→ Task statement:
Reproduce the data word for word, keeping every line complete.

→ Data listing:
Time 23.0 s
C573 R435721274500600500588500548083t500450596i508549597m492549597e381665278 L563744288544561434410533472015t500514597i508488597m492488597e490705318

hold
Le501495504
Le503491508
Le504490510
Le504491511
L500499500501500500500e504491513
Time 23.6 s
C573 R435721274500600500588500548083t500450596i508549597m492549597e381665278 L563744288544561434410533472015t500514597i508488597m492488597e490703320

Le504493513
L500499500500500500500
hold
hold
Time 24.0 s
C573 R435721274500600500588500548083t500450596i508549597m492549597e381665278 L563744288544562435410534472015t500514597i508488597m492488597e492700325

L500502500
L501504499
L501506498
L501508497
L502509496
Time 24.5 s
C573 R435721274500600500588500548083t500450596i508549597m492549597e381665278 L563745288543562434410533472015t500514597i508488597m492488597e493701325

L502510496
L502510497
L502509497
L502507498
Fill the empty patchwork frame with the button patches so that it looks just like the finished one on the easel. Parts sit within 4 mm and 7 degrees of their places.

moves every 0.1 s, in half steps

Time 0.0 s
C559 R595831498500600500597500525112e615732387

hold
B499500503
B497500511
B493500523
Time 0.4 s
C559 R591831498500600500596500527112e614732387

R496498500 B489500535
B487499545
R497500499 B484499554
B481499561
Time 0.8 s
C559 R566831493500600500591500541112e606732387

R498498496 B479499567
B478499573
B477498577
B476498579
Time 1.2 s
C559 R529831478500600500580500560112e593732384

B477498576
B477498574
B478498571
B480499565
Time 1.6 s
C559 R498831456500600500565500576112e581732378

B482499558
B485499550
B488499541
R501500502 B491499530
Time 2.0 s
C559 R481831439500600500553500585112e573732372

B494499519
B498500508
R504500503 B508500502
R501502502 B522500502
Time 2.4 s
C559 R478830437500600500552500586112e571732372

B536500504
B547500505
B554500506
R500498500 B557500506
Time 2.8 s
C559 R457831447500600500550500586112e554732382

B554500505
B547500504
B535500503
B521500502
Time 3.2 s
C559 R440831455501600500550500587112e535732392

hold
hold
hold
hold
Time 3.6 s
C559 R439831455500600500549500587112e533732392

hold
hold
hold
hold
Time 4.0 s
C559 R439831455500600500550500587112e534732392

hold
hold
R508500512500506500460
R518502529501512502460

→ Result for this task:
Time 23.0 s
C573 R435721274500600500588500548083t500450596i508549597m492549597e381665278 L563744288544561434410533472015t500514597i508488597m492488597e490705318

hold
Le501495504
Le503491508
Le504490510
Le504491511
L500499500501500500500e504491513
Time 23.6 s
C573 R435721274500600500588500548083t500450596i508549597m492549597e381665278 L563744288544561434410533472015t500514597i508488597m492488597e490703320

Le504493513
L500499500500500500500
hold
hold
Time 24.0 s
C573 R435721274500600500588500548083t500450596i508549597m492549597e381665278 L563744288544562435410534472015t500514597i508488597m492488597e492700325

L500502500
L501504499
L501506498
L501508497
L502509496
Time 24.5 s
C573 R435721274500600500588500548083t500450596i508549597m492549597e381665278 L563745288543562434410533472015t500514597i508488597m492488597e493701325

L502510496
L502510497
L502509497
L502507498
Fill the empty patchwork frame with the button patches so that it looks just like the finished one on the easel. Parts sit within 4 mm and 7 degrees of their places.

moves every 0.1 s, in half steps

Time 0.0 s
C559 R595831498500600500597500525112e615732387

hold
B499500503
B497500511
B493500523
Time 0.4 s
C559 R591831498500600500596500527112e614732387

R496498500 B489500535
B487499545
R497500499 B484499554
B481499561
Time 0.8 s
C559 R566831493500600500591500541112e606732387

R498498496 B479499567
B478499573
B477498577
B476498579
Time 1.2 s
C559 R529831478500600500580500560112e593732384

B477498576
B477498574
B478498571
B480499565
Time 1.6 s
C559 R498831456500600500565500576112e581732378

B482499558
B485499550
B488499541
R501500502 B491499530
Time 2.0 s
C559 R481831439500600500553500585112e573732372

B494499519
B498500508
R504500503 B508500502
R501502502 B522500502
Time 2.4 s
C559 R478830437500600500552500586112e571732372

B536500504
B547500505
B554500506
R500498500 B557500506
Time 2.8 s
C559 R457831447500600500550500586112e554732382

B554500505
B547500504
B535500503
B521500502
Time 3.2 s
C559 R440831455501600500550500587112e535732392

hold
hold
hold
hold
Time 3.6 s
C559 R439831455500600500549500587112e533732392

hold
hold
hold
hold
Time 4.0 s
C559 R439831455500600500550500587112e534732392

hold
hold
R508500512500506500460
R518502529501512502460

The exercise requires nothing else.